Au programme des films du lundi 22 mai 2023 à Cannes, il y avait des intrigues à la cour, des pluies acides, des monstres coréens et une éducation particulière.
Firebrand, de Karim Aïnouz
Un film historique où Catherine Parr, la sixième épouse d’Henri VIII, joue son existence à chaque pas puisque son mari a fait répudier ou exécuter toutes les reines précédentes. Les interprétations d’Alicia Vikander et Jude Law, assez méconnaissable, sont à saluer, et les soins apportés à la direction artistique (costumes, décors, lumière en clair-obscur) participent indéniablement à la qualité d’ensemble. Le film reste cependant assez académique, et ne cherche jamais à quitter la convention du genre, soulignant à l’excès certaines situations par des dilatations du temps, des effets sonores et une musique poussive, si bien que l’ennui finit par s’inviter à plusieurs reprises. Ma voisine va chercher l’article sur Catherine Parr sur Wikipédia et le lit tranquillement dans son intégralité.
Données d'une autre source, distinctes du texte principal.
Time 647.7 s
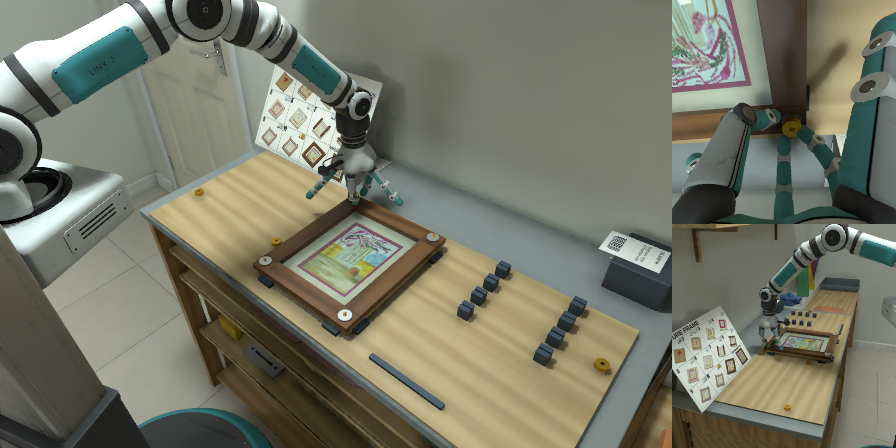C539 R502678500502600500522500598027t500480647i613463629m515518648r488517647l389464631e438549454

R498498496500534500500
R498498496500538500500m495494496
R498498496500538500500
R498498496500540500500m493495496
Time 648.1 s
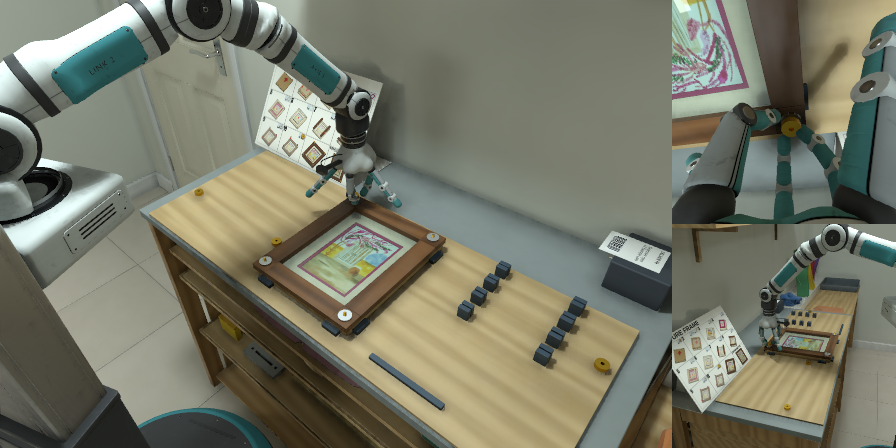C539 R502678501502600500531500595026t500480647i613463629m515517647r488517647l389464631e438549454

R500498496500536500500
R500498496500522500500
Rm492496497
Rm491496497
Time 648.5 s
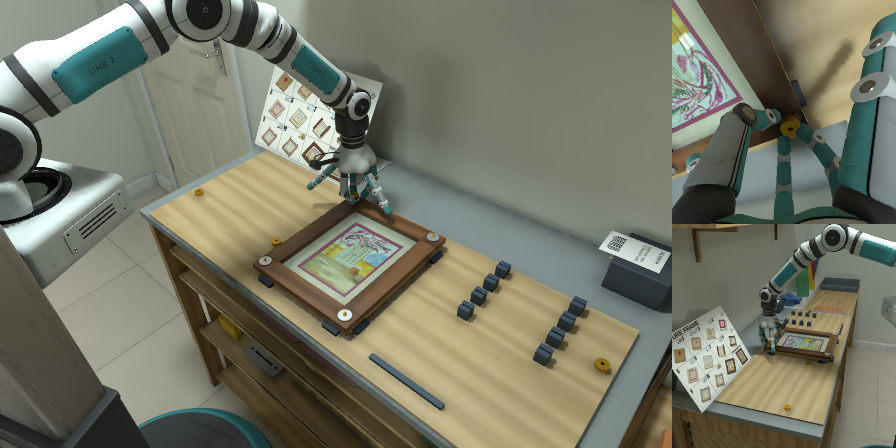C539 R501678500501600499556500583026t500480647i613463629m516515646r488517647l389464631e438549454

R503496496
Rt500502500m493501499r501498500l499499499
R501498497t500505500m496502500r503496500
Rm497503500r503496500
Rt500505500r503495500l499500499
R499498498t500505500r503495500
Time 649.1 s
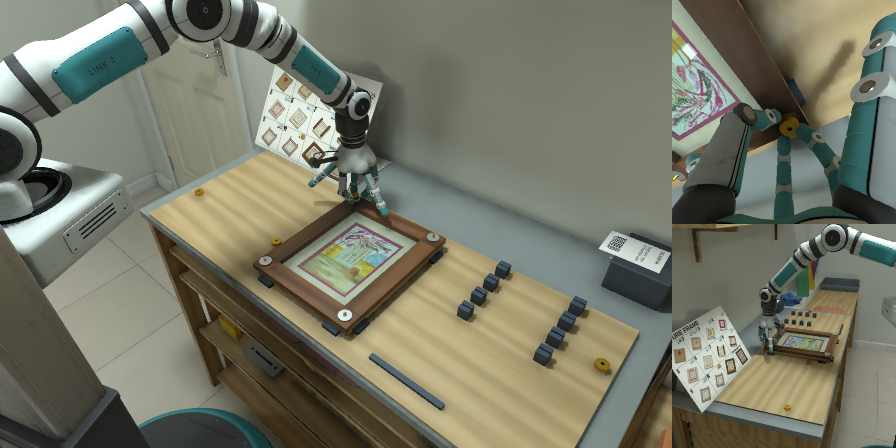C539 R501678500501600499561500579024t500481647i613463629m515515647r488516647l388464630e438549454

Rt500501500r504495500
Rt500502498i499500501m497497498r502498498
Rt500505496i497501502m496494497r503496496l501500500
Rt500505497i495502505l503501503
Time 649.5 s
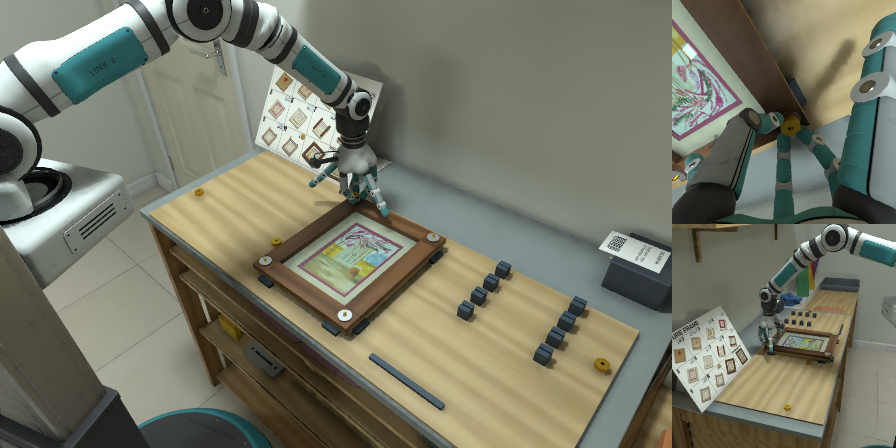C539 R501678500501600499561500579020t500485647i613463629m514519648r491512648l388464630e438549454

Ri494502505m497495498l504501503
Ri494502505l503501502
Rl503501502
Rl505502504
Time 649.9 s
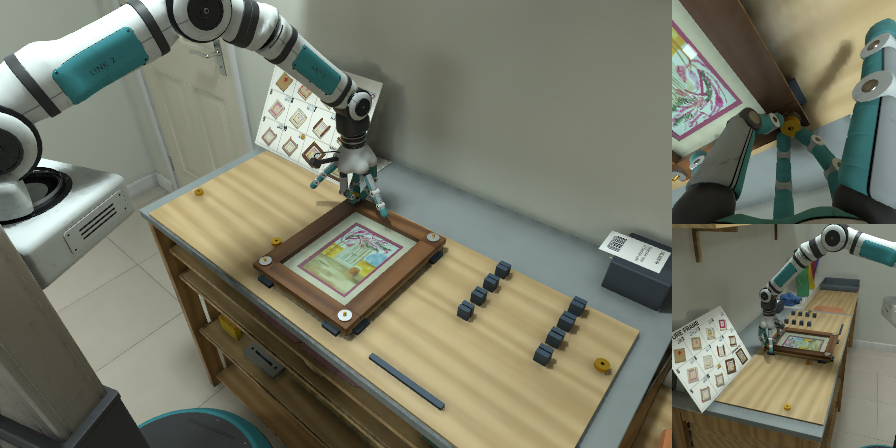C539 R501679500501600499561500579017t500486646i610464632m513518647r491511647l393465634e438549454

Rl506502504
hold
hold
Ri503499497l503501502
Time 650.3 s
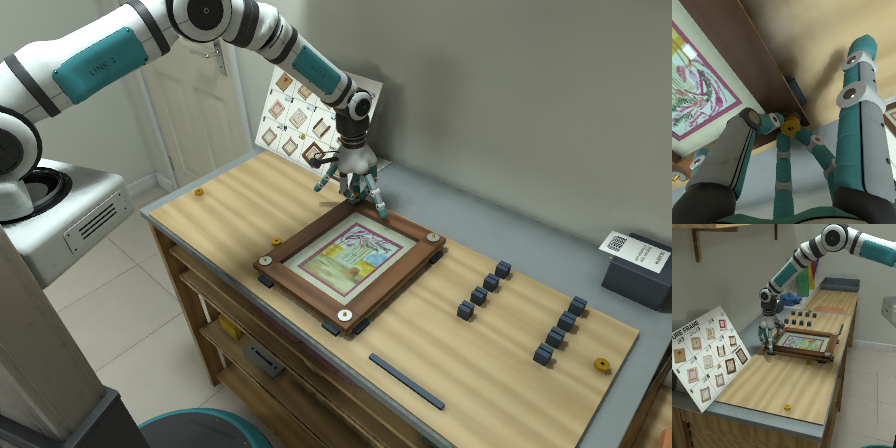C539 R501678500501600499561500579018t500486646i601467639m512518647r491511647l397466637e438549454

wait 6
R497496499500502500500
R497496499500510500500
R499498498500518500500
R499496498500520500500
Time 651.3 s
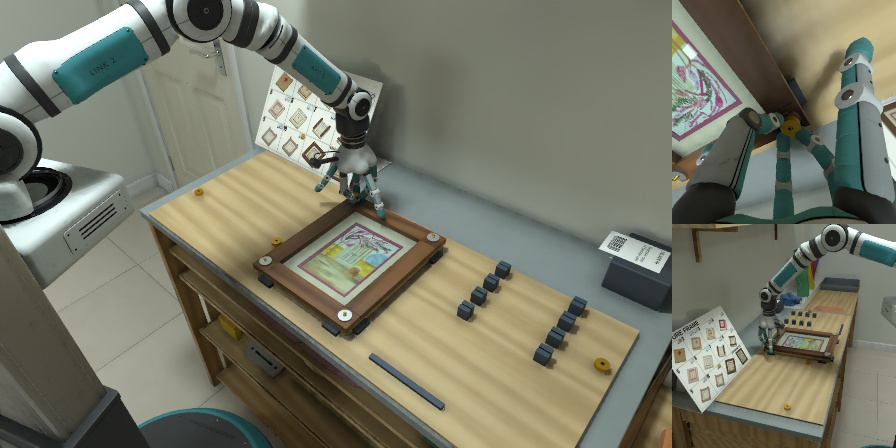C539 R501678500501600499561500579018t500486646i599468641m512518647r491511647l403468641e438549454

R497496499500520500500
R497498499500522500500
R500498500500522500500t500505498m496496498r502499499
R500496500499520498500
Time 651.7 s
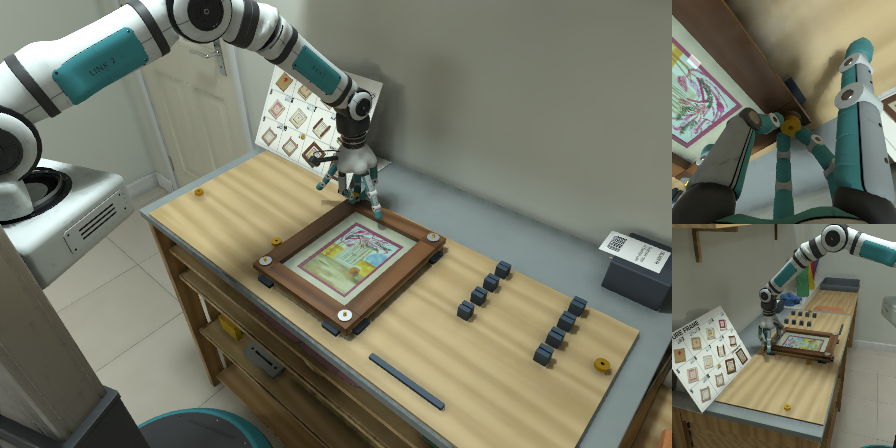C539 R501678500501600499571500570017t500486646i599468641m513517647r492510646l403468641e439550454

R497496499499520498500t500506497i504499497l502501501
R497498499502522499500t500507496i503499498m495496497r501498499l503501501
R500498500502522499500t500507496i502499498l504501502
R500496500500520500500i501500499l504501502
Au-delà du fait que j’ai à son endroit des élans que ne renierait pas le roi lorsqu’il gère ses conflits, je me prends à penser que sa documentation peut sans problème remplacer un film qui n’apporte pas grand-chose au sujet qu’il traite.
Acide, de Just Philippot
Acide (en Séance de Minuit) comme son nom l’indique donc, imagine des pluies toxiques au potentiel destructeur s’abattant sur la France, en convoquant tous les attendus du film catastrophe, avec téléphone sans réseau, panne de voiture, mouvements de foule, porte bloquée et il-m’en-reste-un-peu-je-vous-le-mets-quand-même. Le réalisateur, pas gauche lorsqu’il s’agit de filmer, a consacré son budget à deux tuyaux d’arrosage, quelques flaques d’eau, trois fumigènes et le cachet de Guillaume Canet qu’il a laissé gueuler sur, ou pour, son adolescente de progéniture, tout aussi geignarde, s’acharnant à faire l’inverse de ce qui semblerait vital. Pour le scénario, on se contentera d’un trajet avec embuches et comportements hiératiques. Dans ce marasme et le climat général d’écoanxiété, on retiendra néanmoins une bonne nouvelle : l’acide attaque à peu près tout, sauf les pneus des voitures, ce qui est quand même bien pratique.
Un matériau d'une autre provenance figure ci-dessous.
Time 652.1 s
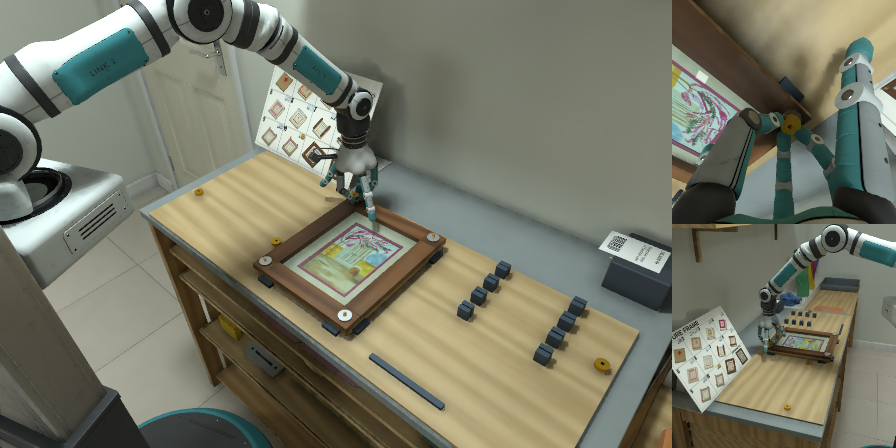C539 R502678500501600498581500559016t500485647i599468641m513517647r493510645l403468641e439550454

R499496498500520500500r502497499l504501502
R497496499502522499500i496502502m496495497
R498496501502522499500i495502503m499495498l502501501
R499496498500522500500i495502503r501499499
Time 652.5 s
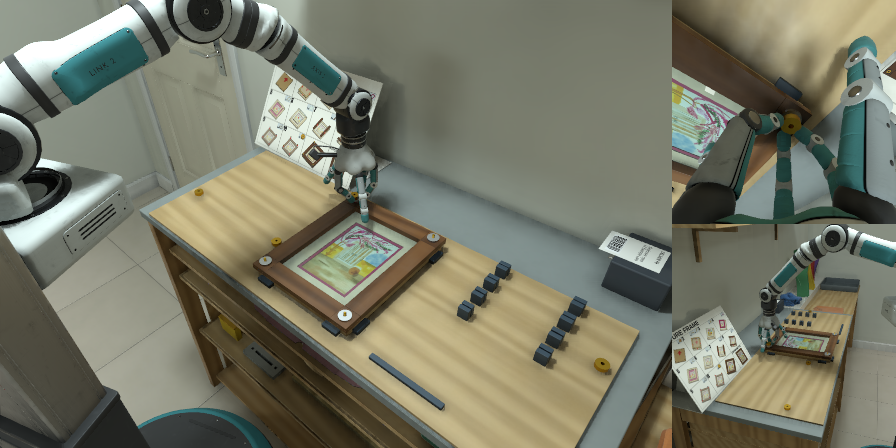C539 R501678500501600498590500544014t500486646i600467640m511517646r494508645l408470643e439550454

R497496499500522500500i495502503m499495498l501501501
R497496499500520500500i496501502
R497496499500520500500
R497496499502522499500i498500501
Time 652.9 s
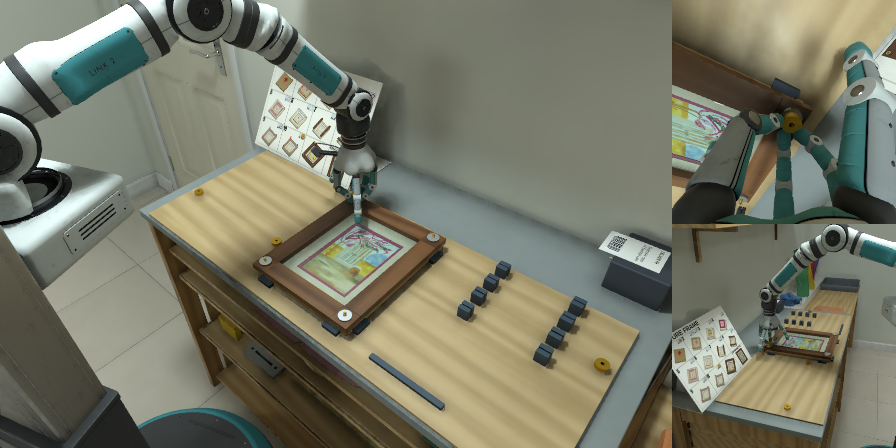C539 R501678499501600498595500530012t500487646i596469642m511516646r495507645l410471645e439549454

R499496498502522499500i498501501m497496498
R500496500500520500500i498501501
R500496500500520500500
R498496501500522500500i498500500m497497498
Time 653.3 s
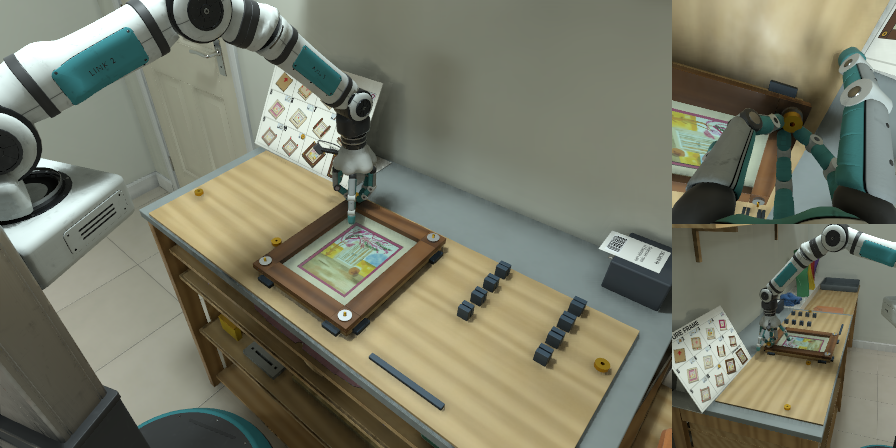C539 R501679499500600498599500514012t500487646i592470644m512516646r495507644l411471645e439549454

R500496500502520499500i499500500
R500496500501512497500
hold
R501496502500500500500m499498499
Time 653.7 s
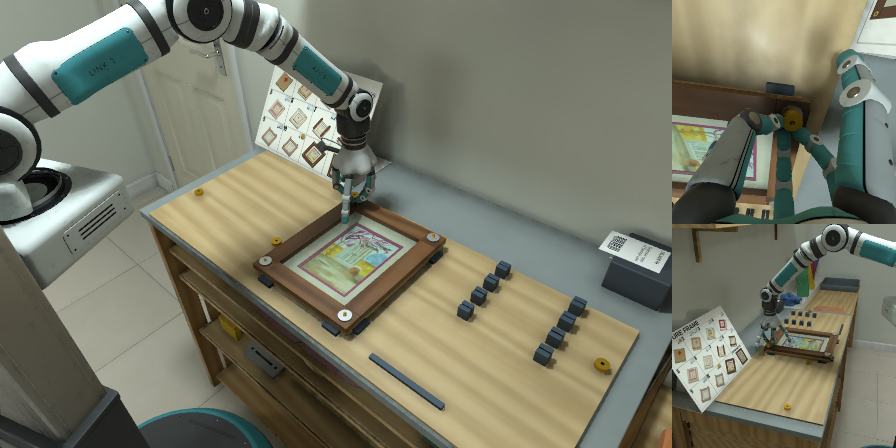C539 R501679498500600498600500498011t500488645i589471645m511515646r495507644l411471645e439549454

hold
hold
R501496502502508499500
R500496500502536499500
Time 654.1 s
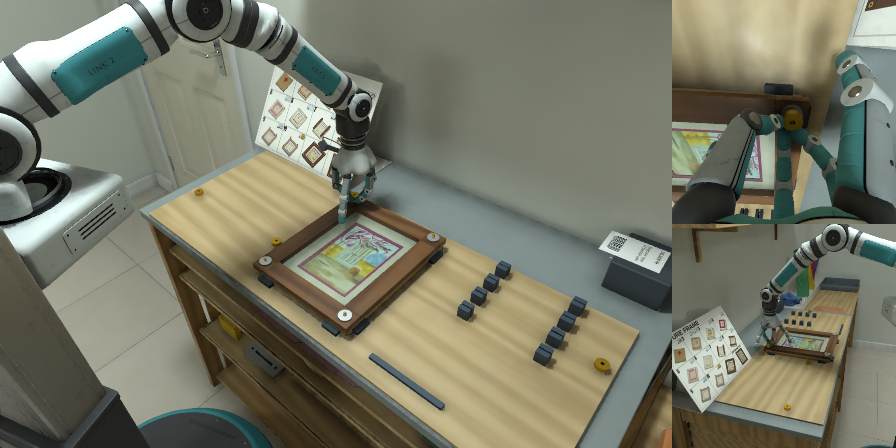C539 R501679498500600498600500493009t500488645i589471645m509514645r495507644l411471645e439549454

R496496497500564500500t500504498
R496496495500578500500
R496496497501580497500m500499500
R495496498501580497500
Project Silence, de Kim Tae-Gon
Cannes, ce n’est donc pas uniquement du film d’auteur exigeant, et il peut s’avérer tout à fait salutaire de se ménager une petite gourmandise entre deux œuvres de haute tenue. Puisque la France n’a pas tenu sa promesse, je laisse sa chance à une autre Séance de minuit venue de la Corée, Project Silencede Kim Tae-Gon. Un carambolage sur un pont noyé dans la brume, un convoi militaire secret défense, des créatures sauvages en liberté, voilà de quoi ficeler une petite séance pop corn. Scoop : il n’y a pas de pop corn à Cannes, et le film n’en aurait même pas mérité. Scénario indigent, créatures de synthèse, comique gênant, morale digne de Tchoupi apprend à ne pas cloner des chiens, absolument rien ne fonctionne, et la salle se vide à plus grande vitesse que les personnages ne prennent de réelles décisions sensées.
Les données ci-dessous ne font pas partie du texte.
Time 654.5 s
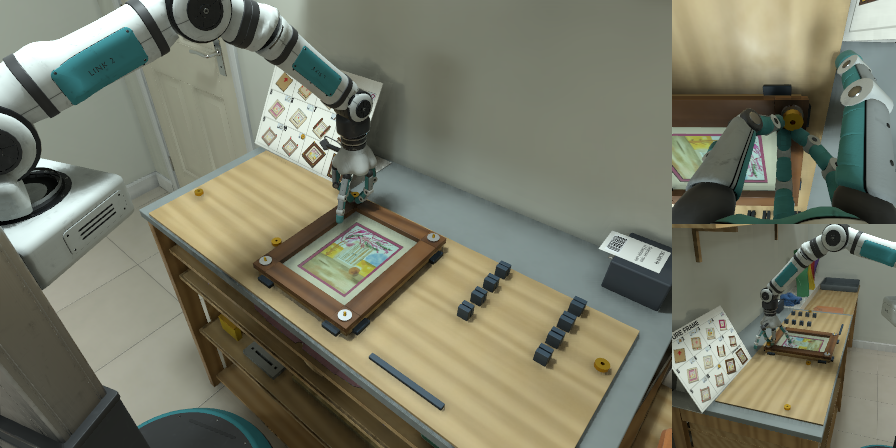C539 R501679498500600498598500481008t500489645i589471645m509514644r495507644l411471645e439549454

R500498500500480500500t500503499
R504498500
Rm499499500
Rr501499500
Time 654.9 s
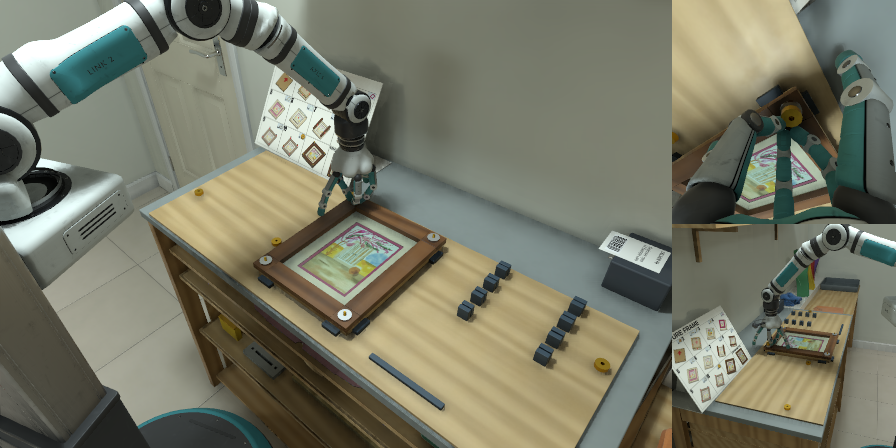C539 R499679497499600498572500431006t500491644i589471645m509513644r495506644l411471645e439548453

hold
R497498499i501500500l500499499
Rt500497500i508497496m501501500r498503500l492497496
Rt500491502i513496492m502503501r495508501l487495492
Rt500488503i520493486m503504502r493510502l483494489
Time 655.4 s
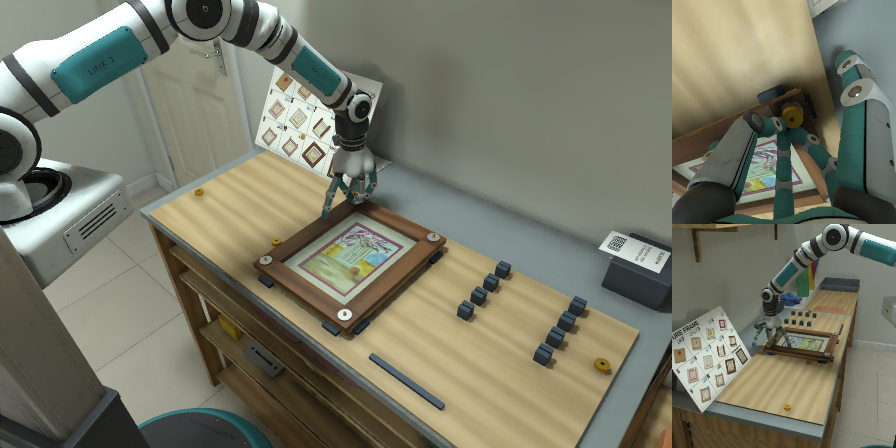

Club Zero, de Jessica Hausner
Jessica Hausner était déjà présente avecLittle Joeen compétition en 2019, et membre du jury l’année dernière. Club Zero s’intéresse à l’emprise d’un professeur de nutrition sur un groupe d’élèves dans un pensionnat privé réservé à l’élite. Hausner s’intéresse moins à des mécanismes psychologiques qu’à des situations ; et la satire froide qu’elle propose vise surtout à fustiger la bêtise des parents privilégiés. Superbement cadré et photographié, le film se propose donc comme une étude clinique un peu arrogante, très linéaire et sans réelle surprise. Il y a fort à parier que Ruben Ostlund, président du jury cette année, adorera.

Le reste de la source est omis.